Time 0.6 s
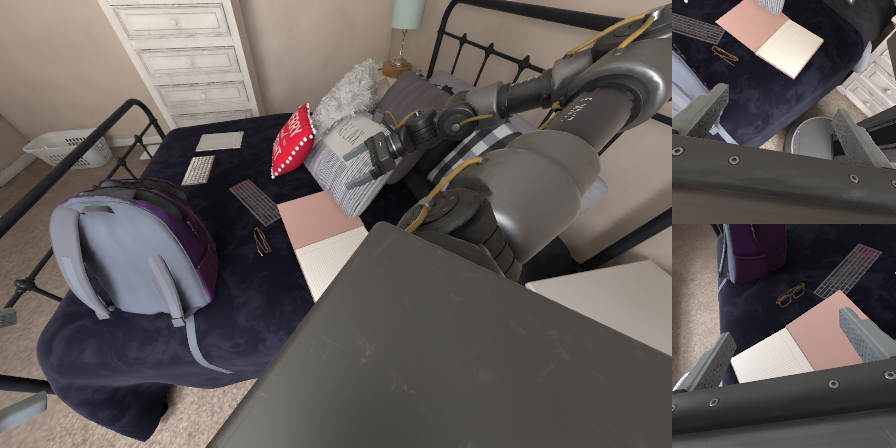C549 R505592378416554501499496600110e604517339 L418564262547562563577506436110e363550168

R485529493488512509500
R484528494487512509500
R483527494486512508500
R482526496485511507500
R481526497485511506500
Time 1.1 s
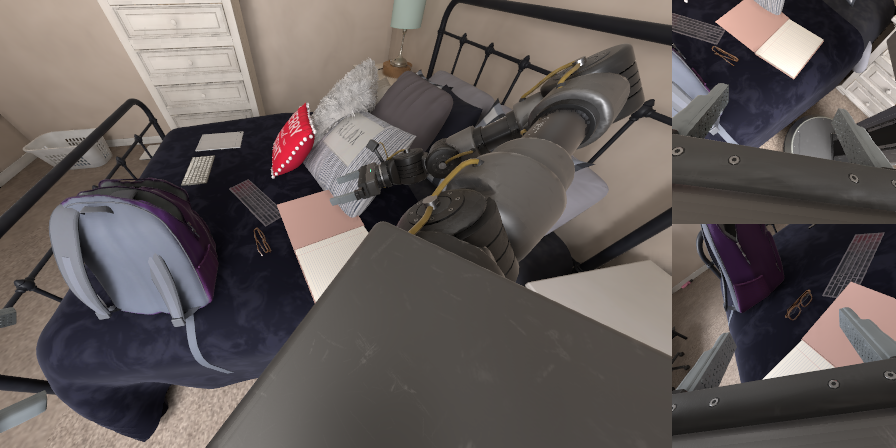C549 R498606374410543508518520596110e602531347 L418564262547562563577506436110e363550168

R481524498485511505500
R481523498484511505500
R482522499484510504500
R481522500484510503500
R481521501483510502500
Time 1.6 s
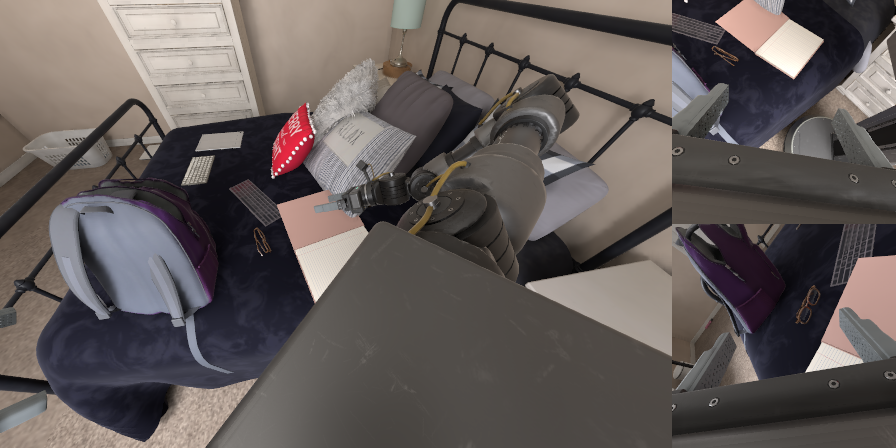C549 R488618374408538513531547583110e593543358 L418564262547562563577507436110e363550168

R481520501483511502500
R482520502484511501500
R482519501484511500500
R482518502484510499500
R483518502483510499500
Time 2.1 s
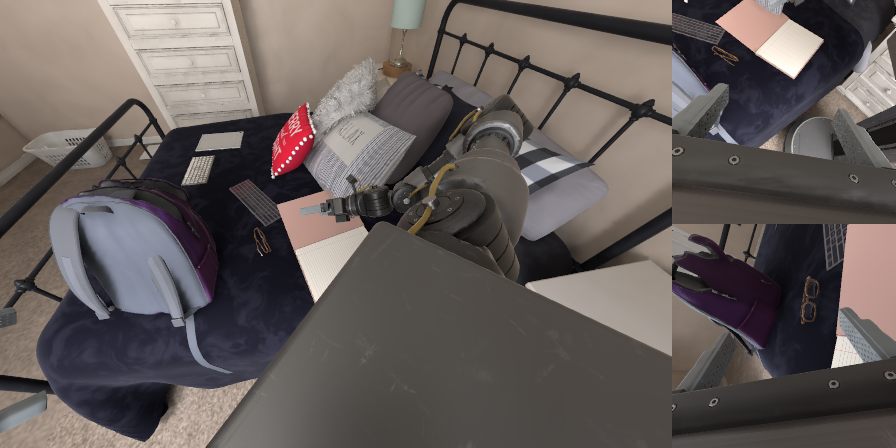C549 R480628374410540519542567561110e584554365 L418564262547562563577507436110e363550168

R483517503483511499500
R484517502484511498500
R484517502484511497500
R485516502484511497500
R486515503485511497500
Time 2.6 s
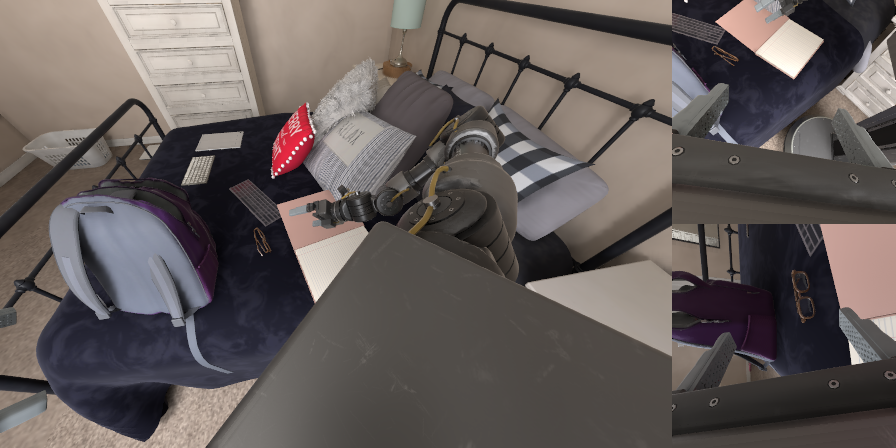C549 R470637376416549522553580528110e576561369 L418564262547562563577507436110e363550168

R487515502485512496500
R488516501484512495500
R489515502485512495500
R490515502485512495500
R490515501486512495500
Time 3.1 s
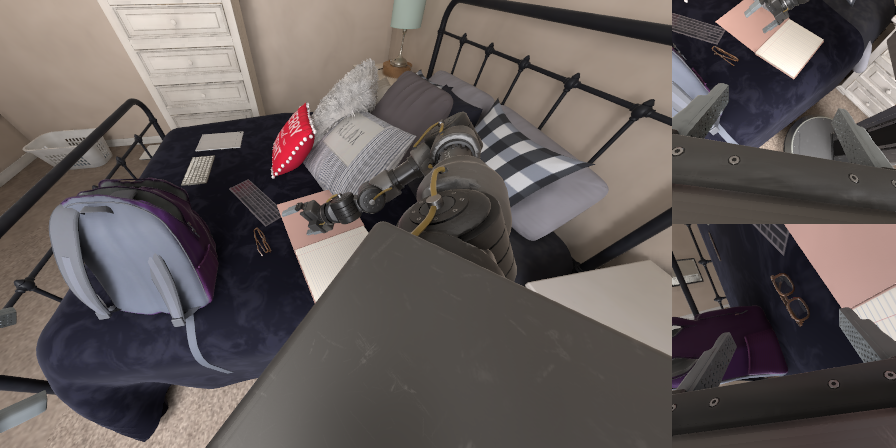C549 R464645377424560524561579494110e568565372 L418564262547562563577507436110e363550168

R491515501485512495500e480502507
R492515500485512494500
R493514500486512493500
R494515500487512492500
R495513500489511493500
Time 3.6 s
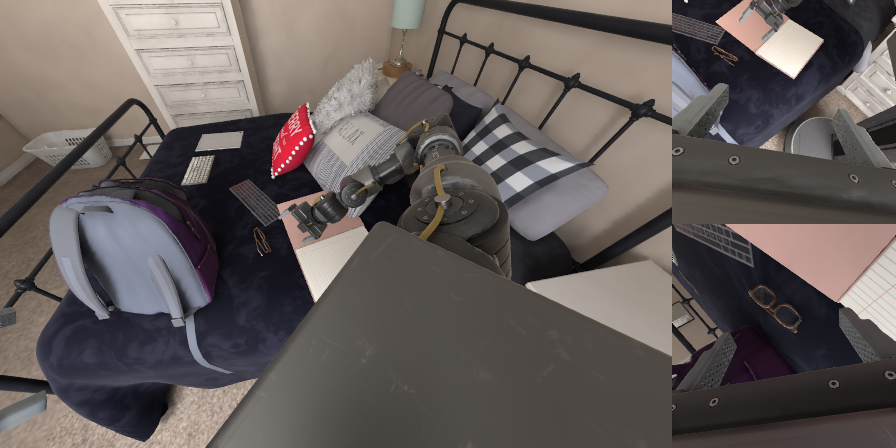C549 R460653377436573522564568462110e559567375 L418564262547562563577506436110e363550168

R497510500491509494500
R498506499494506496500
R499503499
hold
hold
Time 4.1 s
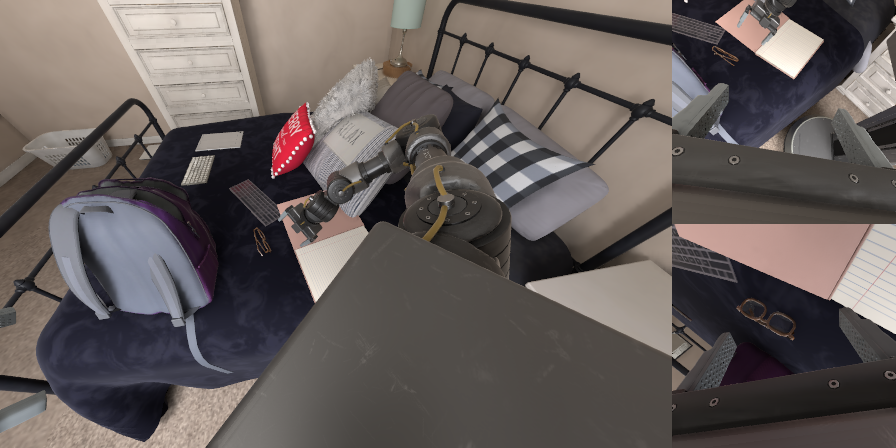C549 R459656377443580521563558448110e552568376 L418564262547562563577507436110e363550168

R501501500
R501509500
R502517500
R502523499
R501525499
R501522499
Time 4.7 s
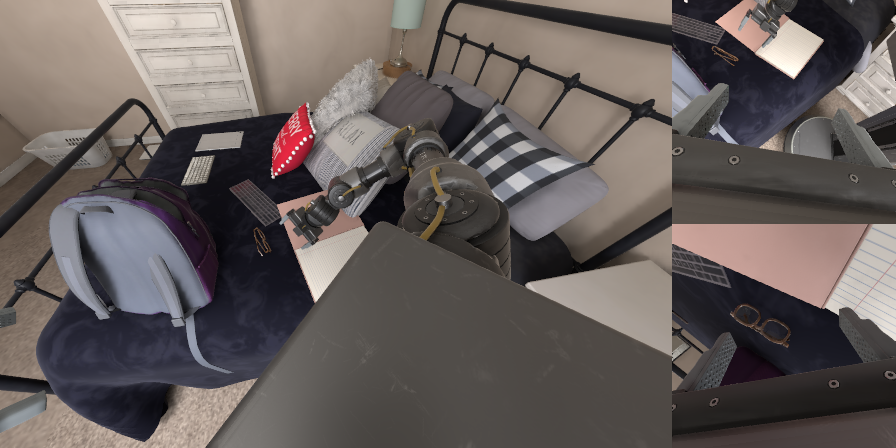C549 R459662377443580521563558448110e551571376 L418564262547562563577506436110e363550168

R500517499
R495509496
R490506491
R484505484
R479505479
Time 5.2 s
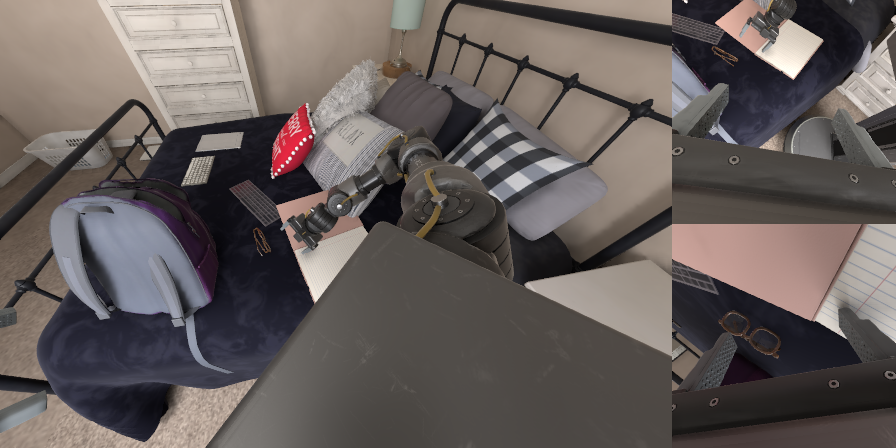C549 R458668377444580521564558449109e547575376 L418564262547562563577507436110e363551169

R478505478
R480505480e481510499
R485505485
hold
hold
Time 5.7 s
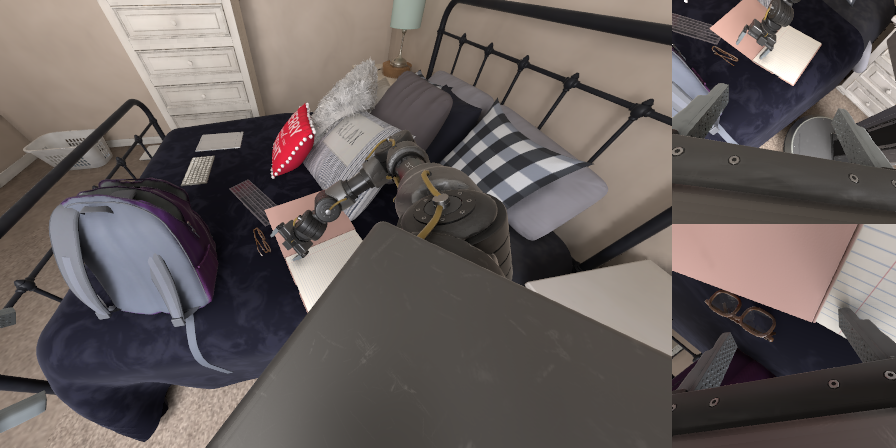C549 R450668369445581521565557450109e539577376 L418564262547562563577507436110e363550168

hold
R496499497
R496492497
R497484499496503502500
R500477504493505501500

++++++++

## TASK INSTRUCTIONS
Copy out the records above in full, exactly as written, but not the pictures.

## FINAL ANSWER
Time 0.6 s
C549 R505592378416554501499496600110e604517339 L418564262547562563577506436110e363550168

R485529493488512509500
R484528494487512509500
R483527494486512508500
R482526496485511507500
R481526497485511506500
Time 1.1 s
C549 R498606374410543508518520596110e602531347 L418564262547562563577506436110e363550168

R481524498485511505500
R481523498484511505500
R482522499484510504500
R481522500484510503500
R481521501483510502500
Time 1.6 s
C549 R488618374408538513531547583110e593543358 L418564262547562563577507436110e363550168

R481520501483511502500
R482520502484511501500
R482519501484511500500
R482518502484510499500
R483518502483510499500
Time 2.1 s
C549 R480628374410540519542567561110e584554365 L418564262547562563577507436110e363550168

R483517503483511499500
R484517502484511498500
R484517502484511497500
R485516502484511497500
R486515503485511497500
Time 2.6 s
C549 R470637376416549522553580528110e576561369 L418564262547562563577507436110e363550168

R487515502485512496500
R488516501484512495500
R489515502485512495500
R490515502485512495500
R490515501486512495500
Time 3.1 s
C549 R464645377424560524561579494110e568565372 L418564262547562563577507436110e363550168

R491515501485512495500e480502507
R492515500485512494500
R493514500486512493500
R494515500487512492500
R495513500489511493500
Time 3.6 s
C549 R460653377436573522564568462110e559567375 L418564262547562563577506436110e363550168

R497510500491509494500
R498506499494506496500
R499503499
hold
hold
Time 4.1 s
C549 R459656377443580521563558448110e552568376 L418564262547562563577507436110e363550168

R501501500
R501509500
R502517500
R502523499
R501525499
R501522499
Time 4.7 s
C549 R459662377443580521563558448110e551571376 L418564262547562563577506436110e363550168

R500517499
R495509496
R490506491
R484505484
R479505479
Time 5.2 s
C549 R458668377444580521564558449109e547575376 L418564262547562563577507436110e363551169

R478505478
R480505480e481510499
R485505485
hold
hold
Time 5.7 s
C549 R450668369445581521565557450109e539577376 L418564262547562563577507436110e363550168

hold
R496499497
R496492497
R497484499496503502500
R500477504493505501500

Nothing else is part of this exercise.